Operational Considerations

ClickHouse runs as a C++ binary with no JVM. Memory usage is predictable, and analytical queries that would OOM an Elasticsearch node can spill to disk via external aggregation. The main operational requirement is batch inserts: ClickHouse is designed for large bulk writes. Individual-row inserts create excessive parts and background merge pressure. Production deployments typically buffer writes through Kafka and insert batches of 100K-1M rows at a time. The async_insert setting handles cases where you cannot control client batch size, coalescing small inserts server-side before writing parts.

Elasticsearch's primary operational challenge is JVM heap management. The standard recommendation is to set heap to 50% of available RAM, capped around 30 GB (above 32 GB, the JVM loses compressed object pointer optimization). Stop-the-world garbage collection pauses are a persistent production risk: if a GC pause exceeds the cluster's fault detection timeout, the master can eject the node, triggering shard reallocation and potentially cascading instability. Oversharding is the other common failure mode - each shard consumes heap for segment caches and field data, and clusters with thousands of shards suffer GC pressure even at moderate query load.

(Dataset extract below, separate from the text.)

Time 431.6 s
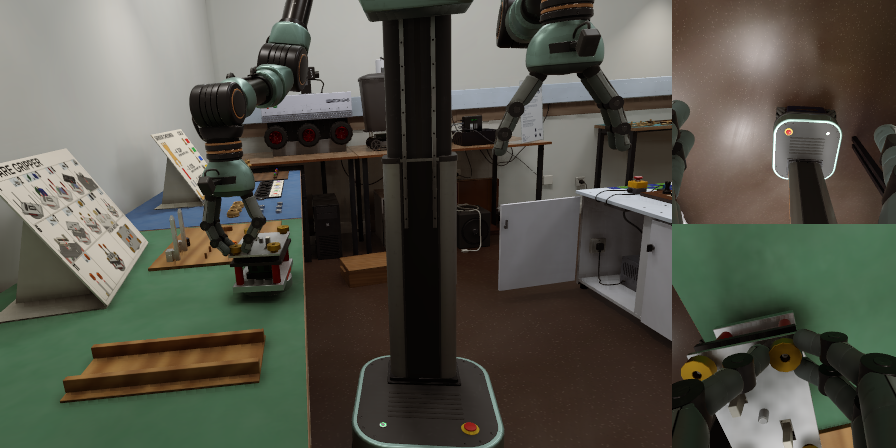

Schema management differs as well. Elasticsearch's dynamic mapping accepts arbitrary JSON and auto-detects field types on first ingestion. Flexible for evolving data shapes, but prone to mapping explosions when ingesting semi-structured data with thousands of unpredictable field names (Kubernetes labels, trace attributes) - a problem Cloudflare specifically cited as a driver for their migration. ClickHouse requires a defined schema upfront, though ALTER TABLE ADD COLUMN is fast and non-blocking. One last consideration: ClickHouse is Apache 2.0 licensed. Elasticsearch uses the Elastic License v2 and SSPL, which restrict running it as a managed service. OpenSearch is the Apache 2.0 fork for teams that need a search engine without those licensing restrictions.

Choosing Between Them

The access pattern is the deciding factor. If your queries are primarily aggregations, time-series analysis, and structured log analytics at scale, ClickHouse will cut your storage costs by 10-20x and your query latency by 5x or more compared to Elasticsearch. If your queries require ranked relevance, fuzzy matching, geospatial filtering, or hybrid vector + keyword retrieval, Elasticsearch is the right choice - none of those capabilities exist in ClickHouse today.

Running both is architecturally sound when you genuinely need both workloads. A Kafka fan-out writes to both systems; analytics queries hit ClickHouse, text search queries hit Elasticsearch. Quesma is a query translation middleware that accepts the Elasticsearch API - including Kibana queries - and routes them to ClickHouse, enabling gradual migration without rewriting clients. The dual-stack adds operational surface area, schema coordination overhead, and ingestion lag to keep in sync. Before committing to it, verify that you genuinely use ranked search in production and aren't just using Elasticsearch because it was there when the log pipeline was first built.

The clearest signal for migration is cost and query pattern. If you're running log analytics on Elasticsearch with no relevance-ranked search queries, the storage savings alone typically justify the migration effort. If you're running a user-facing search product with fuzzy matching and result ranking, stay on Elasticsearch. If you need both, plan the dual-stack carefully - and keep the two concerns separated from the start so each system can be tuned independently.